An electron microscope image shows sperm from human donors
An electron microscope image shows sperm from human donors that posses only the mutated DEFB126 gene have a significantly reduced quantity of negatively charged sugars (green fluorescence) on their surface. June 17, 2010Reuters

In a bizarre incident, the widow of a young man based in Delhi asked the doctors at the All India Institute of Medical Sciences (AIIMS) to retrieve his sperm so that she can have a baby. The couple were married for a few years but did not have a child.

The parents of the man have also supported the request of their daughter-in-law, a doctor at AIIMS was quoted by the Times of India as saying.

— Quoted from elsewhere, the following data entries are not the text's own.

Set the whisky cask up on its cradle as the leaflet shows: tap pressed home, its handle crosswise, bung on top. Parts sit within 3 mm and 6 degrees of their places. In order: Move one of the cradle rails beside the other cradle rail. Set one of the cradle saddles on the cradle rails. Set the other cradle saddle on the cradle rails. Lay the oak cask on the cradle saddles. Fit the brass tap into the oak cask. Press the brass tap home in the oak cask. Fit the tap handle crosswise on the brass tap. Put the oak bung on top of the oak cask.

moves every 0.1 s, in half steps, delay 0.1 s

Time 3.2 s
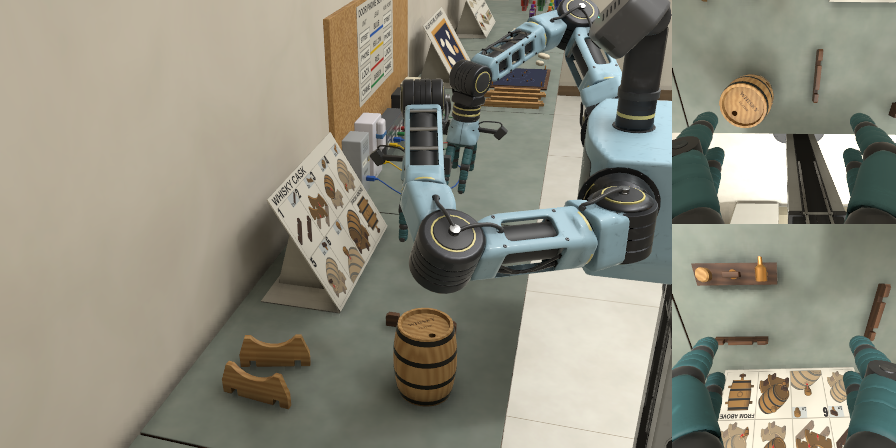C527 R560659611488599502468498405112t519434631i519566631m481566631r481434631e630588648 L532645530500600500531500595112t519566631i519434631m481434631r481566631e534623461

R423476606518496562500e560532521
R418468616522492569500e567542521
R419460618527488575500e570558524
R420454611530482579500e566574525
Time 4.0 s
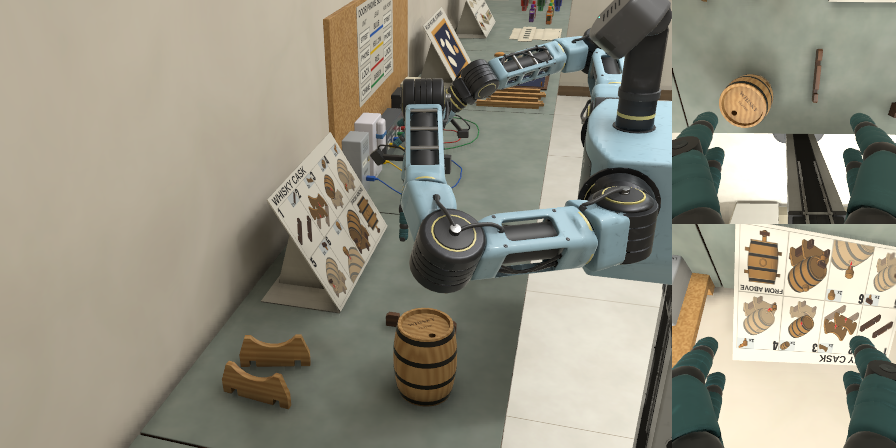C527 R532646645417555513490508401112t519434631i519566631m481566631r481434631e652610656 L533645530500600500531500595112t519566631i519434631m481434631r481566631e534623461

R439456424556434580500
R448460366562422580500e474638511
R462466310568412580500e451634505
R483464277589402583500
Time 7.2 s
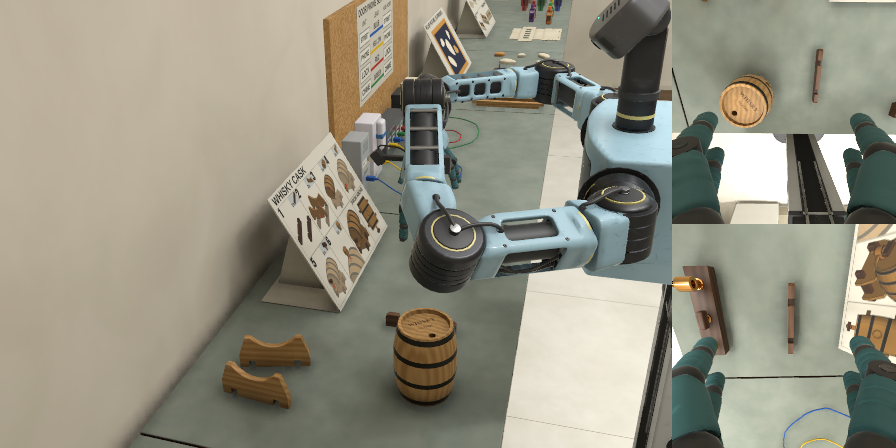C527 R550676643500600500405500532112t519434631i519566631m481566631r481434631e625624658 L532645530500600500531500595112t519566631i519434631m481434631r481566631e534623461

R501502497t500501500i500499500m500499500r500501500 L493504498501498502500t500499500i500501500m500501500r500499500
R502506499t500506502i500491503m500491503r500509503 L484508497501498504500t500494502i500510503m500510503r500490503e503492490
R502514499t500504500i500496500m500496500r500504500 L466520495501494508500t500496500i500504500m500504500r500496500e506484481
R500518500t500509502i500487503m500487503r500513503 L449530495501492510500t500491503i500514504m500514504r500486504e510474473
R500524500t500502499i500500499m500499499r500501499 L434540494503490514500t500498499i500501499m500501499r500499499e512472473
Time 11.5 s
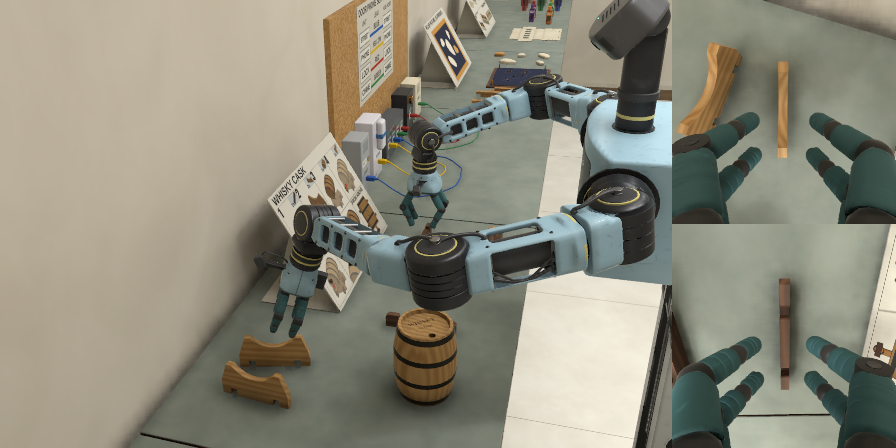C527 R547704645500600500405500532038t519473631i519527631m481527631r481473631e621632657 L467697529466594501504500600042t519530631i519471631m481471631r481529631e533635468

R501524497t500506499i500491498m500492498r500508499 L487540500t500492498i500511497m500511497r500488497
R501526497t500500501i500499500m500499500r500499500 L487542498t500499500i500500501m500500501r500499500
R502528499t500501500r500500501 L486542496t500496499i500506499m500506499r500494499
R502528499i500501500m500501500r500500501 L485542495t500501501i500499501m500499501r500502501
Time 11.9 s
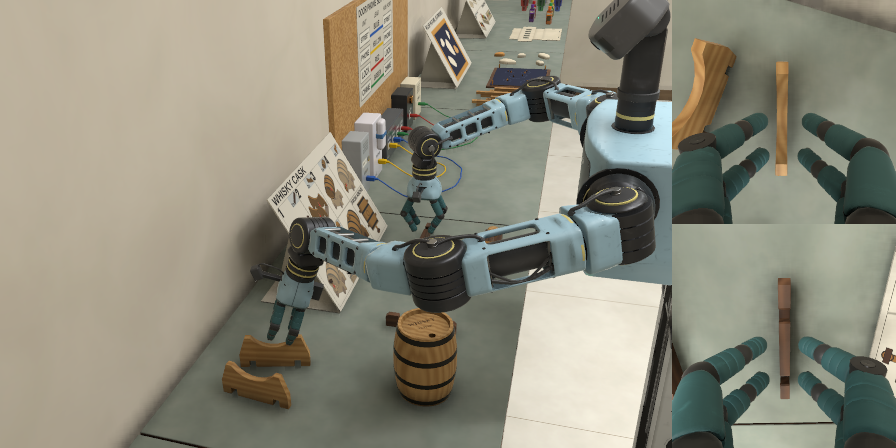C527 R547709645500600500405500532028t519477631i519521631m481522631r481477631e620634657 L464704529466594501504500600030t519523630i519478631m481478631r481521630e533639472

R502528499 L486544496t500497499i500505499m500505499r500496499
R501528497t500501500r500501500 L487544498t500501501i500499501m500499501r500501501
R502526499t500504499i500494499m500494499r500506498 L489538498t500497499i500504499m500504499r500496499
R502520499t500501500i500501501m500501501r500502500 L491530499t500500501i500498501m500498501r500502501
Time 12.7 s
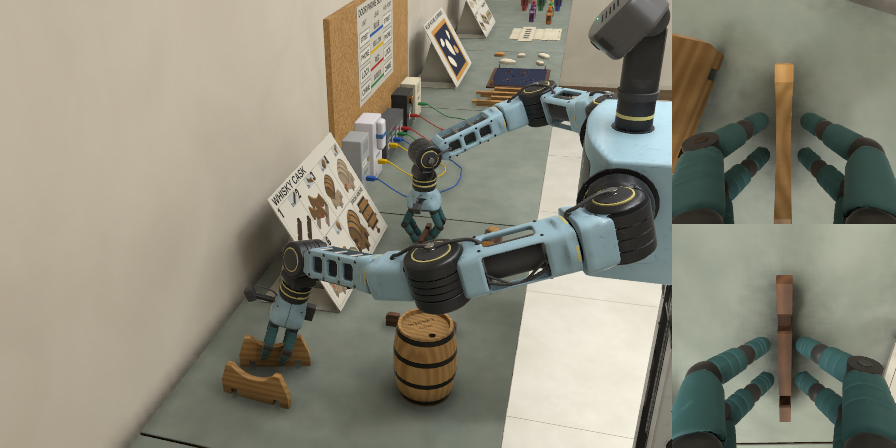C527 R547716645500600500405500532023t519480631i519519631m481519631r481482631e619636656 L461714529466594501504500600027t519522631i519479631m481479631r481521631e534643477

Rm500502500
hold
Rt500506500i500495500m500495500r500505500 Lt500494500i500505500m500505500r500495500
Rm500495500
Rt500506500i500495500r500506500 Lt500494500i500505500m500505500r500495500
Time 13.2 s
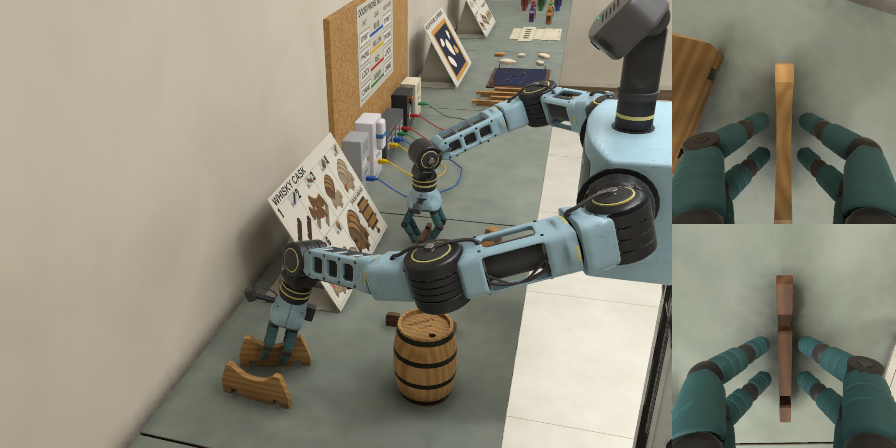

The doctors have however turned down the woman's request as there are no clear guidelines on postmortem sperm retrieval (PMSR) in India.

Currently there are only guidelines for Assisted Reproductive Techniques (ART), under which a sperm can be used for artificial insemination purposes provided it was extracted during the lifetime of the man/husband.

However, no rules exist for the retrieval of sperm from dead men, which is the case with PMSR. However, countries such as United Kingdom, Japan, Australia allow PMSR, according to the daily.

Doctors, meanwhile said that although it is quite possible to retrieve sperm from the dead person which could then be preserved, the absence of rules makes their job difficult.

"Retrieval is a simple process. It can be done within five minutes by dissecting the testis and extracting the sperm. But there are ethical and legal issues involved," Sudhir Gupta, head Forensics Department , AIIMS was quoted by the TOI as saying.

He further said that the sperm can survive inside the testicular cavity of a man for a day following his death.